Saudi crown prince once said he could kill King Abdullah in three years, says U.S. businessman

Former Saudi crown prince Muhammad bin Nayef, whom the kingdom’s second heir and successor has put in charge of counterterrorism efforts, once said he could kill King Abdullah within three years, according to the former intelligence official.

The threat to King Abdullah, who died in January, was never carried out, Bin Nayef, then counterterrorism chief, told Ali Shalaby, a U.S. businessman, in 2014 at a Washington dinner.
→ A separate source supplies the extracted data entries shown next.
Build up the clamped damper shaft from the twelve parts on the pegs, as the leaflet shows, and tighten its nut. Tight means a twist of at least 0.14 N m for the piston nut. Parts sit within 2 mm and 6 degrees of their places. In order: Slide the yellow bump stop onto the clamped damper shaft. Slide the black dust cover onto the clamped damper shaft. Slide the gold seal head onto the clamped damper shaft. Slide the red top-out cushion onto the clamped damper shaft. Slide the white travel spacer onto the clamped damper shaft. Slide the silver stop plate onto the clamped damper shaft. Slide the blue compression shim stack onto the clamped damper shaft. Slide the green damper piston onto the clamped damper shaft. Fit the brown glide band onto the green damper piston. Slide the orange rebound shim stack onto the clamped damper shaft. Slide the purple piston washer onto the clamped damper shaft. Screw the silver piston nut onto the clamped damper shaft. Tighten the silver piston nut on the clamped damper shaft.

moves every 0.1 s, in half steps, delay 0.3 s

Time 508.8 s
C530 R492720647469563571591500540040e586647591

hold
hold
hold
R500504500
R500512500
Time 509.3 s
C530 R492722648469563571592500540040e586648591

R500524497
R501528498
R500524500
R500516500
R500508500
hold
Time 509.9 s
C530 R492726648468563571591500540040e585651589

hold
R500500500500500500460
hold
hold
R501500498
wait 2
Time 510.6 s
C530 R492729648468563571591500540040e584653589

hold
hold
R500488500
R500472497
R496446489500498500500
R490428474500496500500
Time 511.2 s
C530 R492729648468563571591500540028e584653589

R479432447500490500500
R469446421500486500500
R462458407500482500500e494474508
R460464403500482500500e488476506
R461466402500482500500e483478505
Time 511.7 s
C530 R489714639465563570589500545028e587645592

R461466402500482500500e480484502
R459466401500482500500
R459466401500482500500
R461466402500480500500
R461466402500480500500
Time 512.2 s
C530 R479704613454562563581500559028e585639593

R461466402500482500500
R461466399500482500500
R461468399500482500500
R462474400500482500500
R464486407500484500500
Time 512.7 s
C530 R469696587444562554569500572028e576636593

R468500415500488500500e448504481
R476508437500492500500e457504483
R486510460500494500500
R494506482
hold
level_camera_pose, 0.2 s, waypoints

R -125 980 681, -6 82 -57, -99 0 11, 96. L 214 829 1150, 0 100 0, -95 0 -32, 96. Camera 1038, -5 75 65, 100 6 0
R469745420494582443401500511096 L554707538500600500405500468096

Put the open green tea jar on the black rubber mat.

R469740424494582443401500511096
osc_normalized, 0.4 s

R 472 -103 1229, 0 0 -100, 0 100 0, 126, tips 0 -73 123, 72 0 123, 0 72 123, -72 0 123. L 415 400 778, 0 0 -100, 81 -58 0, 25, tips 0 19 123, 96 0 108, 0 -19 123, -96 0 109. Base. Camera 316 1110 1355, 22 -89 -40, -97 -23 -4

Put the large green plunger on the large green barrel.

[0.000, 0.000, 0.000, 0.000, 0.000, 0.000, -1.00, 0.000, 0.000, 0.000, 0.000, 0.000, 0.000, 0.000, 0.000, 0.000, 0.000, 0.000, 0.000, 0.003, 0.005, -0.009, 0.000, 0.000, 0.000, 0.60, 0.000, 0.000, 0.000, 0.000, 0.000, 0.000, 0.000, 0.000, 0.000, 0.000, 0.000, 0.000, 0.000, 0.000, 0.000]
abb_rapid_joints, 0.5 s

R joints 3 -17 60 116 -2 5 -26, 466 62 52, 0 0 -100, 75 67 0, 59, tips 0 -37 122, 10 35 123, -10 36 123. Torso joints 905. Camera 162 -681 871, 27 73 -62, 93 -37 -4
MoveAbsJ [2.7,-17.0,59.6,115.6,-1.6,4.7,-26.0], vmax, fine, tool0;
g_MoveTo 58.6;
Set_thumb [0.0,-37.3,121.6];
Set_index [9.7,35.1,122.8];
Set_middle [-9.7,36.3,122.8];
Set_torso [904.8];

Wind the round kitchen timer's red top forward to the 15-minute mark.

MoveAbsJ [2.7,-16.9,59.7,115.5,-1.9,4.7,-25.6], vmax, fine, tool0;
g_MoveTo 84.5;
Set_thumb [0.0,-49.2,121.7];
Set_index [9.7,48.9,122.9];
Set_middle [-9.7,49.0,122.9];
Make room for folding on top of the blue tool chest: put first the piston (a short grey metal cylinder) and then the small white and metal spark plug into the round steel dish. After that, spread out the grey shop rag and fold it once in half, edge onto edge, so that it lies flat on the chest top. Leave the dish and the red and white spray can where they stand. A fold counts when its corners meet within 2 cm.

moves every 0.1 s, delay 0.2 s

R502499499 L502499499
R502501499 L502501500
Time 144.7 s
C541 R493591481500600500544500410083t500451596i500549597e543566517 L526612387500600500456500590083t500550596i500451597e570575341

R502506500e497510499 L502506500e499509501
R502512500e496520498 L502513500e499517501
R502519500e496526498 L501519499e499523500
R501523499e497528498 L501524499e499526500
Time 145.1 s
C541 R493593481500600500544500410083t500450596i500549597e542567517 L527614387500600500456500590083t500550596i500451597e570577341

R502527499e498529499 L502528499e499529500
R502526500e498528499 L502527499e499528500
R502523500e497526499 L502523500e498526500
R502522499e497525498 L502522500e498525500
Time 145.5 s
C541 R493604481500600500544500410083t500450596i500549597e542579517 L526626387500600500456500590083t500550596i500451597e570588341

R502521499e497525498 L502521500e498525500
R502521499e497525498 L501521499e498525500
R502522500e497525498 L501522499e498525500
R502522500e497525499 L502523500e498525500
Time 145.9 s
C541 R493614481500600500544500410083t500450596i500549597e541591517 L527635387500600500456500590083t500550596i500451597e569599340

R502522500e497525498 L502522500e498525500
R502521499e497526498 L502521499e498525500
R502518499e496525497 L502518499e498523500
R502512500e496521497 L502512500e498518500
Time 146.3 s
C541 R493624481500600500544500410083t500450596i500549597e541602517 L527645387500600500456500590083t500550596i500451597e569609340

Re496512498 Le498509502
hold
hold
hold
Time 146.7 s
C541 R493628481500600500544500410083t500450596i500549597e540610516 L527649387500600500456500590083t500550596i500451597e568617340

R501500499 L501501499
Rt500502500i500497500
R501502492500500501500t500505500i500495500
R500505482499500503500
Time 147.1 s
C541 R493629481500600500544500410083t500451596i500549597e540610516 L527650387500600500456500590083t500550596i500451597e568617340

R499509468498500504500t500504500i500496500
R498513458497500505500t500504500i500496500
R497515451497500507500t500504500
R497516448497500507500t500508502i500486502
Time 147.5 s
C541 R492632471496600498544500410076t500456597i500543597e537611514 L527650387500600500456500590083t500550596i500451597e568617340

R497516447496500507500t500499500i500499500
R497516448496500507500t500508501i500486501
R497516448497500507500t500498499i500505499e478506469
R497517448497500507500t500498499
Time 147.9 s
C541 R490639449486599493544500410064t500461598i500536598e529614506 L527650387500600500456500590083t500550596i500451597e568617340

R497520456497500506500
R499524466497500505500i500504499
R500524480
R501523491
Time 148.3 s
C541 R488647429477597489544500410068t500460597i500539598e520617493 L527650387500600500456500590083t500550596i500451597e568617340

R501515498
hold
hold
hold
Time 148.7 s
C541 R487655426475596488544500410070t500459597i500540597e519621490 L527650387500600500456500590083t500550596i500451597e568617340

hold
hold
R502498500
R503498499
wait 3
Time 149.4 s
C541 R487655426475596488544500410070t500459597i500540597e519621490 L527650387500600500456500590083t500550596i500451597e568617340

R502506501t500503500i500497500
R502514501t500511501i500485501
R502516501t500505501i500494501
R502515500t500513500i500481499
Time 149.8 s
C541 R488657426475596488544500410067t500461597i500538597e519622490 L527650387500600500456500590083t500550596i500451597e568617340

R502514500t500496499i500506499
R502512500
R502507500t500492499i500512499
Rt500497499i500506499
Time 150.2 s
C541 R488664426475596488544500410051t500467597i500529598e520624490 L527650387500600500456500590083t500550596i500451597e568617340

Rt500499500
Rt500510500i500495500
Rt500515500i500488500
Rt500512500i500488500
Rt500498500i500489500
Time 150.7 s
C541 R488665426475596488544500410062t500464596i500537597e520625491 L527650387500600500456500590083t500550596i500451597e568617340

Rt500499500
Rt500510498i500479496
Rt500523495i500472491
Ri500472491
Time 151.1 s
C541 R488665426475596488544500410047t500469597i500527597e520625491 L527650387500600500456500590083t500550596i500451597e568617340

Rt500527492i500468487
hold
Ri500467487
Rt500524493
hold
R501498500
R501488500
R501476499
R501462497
Bin Nayef, 63, is now the only man in line to succeed King Salman as ruler of the world’s most populous Arab nation, according to Saudi sources, Saudi sources, a Saudi diplomatic source and a Western diplomatic source, all of whom spoke on condition of anonymity.

The Saudis’ modern-day crown prince, who was reassigned from his post as interior minister in early 2015 to a post at the royal court overseeing preparations for the king’s abdication, is known in Washington for his calm demeanor and ability to work across the Saudi political spectrum.

Bin Nayef’s role as the kingdom’s chief counterterrorist officer was made possible after Crown Prince Salman removed his father from that post in early 2015. Saudi officials have not commented on the reasons for the prince’s reassignment.